Is a sphere directionless? Anyway most of, if not all of the physical constants, dimensional or dimensionless, seems are presented vectorless.
 
  • #8
anorlunda said:
Temperature is a common example of a field with no direction.
Are you sure? What happens when you put a piece of ice on a hot pan?
 
  • #9
Khashishi said:
Not all physical quantities are vectors. For example, the rest mass of an object is just a value with no direction. It's a scalar.
To arrange this "rest" frame of reference, don't you refer to a direction?
 
  • #10
HelioGeo said:
Are you sure? What happens when you put a piece of ice on a hot pan?

Nice try. Heat flows from hot to cold, but that does not make a vector.

Consider the temperature of where you are right now. Does it have an up, down, north, south. East, west direction? The temperature is not the same every place but it has no direction.

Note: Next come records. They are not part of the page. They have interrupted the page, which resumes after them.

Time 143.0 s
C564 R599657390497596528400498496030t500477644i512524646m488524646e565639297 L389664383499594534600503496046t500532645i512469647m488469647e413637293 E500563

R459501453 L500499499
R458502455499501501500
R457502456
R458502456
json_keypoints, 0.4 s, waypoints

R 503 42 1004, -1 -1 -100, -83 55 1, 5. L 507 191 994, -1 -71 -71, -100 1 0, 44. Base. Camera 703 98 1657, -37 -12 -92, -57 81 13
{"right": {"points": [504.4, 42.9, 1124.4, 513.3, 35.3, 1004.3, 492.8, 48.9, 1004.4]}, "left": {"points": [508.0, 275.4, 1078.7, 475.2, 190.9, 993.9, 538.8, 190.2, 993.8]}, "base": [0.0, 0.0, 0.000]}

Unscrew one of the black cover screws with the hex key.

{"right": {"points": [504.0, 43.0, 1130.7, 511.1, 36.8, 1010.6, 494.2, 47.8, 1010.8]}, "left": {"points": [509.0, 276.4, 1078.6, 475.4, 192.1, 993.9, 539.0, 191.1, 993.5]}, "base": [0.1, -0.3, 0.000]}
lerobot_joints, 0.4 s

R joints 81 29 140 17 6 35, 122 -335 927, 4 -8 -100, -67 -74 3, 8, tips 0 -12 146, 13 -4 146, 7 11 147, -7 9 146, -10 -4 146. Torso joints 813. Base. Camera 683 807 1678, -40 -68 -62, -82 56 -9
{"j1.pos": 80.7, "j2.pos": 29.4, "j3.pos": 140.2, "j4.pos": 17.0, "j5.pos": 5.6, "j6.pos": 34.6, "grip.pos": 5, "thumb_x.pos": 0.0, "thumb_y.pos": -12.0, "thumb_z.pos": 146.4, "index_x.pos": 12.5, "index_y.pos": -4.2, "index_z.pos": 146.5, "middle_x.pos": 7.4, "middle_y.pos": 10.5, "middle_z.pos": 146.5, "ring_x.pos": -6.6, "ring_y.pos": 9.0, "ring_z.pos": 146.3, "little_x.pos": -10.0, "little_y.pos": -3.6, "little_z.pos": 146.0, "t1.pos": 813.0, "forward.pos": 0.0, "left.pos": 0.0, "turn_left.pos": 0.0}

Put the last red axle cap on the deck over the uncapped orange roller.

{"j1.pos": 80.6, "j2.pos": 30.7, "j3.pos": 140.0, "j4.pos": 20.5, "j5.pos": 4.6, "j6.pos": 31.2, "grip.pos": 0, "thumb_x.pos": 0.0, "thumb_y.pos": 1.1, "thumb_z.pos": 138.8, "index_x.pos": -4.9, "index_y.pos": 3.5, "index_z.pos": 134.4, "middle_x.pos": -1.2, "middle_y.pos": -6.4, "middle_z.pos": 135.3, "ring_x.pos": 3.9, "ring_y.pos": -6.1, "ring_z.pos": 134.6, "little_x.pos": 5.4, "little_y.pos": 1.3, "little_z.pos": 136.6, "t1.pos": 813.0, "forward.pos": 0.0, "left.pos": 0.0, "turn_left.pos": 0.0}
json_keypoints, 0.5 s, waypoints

Compare that with the wind field. Like temperature, wind has magnitude that varies from place to place. But wind also has direction.
 
  • #11
HelioGeo said:
To arrange this "rest" frame of reference, don't you refer to a direction?
No.
 
  • #12
anorlunda said:
Nice try. Heat flows from hot to cold, but that does not make a vector.

Consider the temperature of where you are right now. Does it have an up, down, north, south. East, west direction? The temperature is not the same every place but it has no direction.
Great, you are nearly saying flow doesn't make a vector? I'm in 39 C tropical area, I 'm cooling the airs around me, am I not making cold wind?
 
  • #13
phinds said:
No.
How?
 
  • #14
HelioGeo said:
Great, you are nearly saying flow doesn't make a vector? I'm in 39 C tropical area, I 'm cooling the airs around me, am I not making cold wind?
What does that have to do with vectors ?
 
  • #15
HelioGeo said:
How?
You misunderstand how PF works. If you make an unsubstantiable claim, it is not up to me to refute it, it is up to you to support it.
 
  • #16
phinds said:
What does that have to do with vectors ?
Temperatures are measures of energy state, energy flow has directions but not the state of the energy, if I interpreted correctly.
 
  • #17
phinds said:
You misunderstand how PF works. If you make an unsubstantiable claim, it is not up to me to refute it, it is up to you to support it.
To confess, I have difficulties in understanding mass, especially rest mass and mass in general. Why should mass, an energy equivalent, has no direction?
 
  • #18
HelioGeo said:
To confess, I have difficulties in understanding mass, especially rest mass and mass in general. Why should mass, an energy equivalent, has no direction?
HUH ? You are conflating two different posts that have nothing to do with each other. Look back. My "no" was in answer to your question about frames of reference, nothing to do with mass even though you mentioned mass in your earlier post. Mass ALSO has no vector but that's a separate issue.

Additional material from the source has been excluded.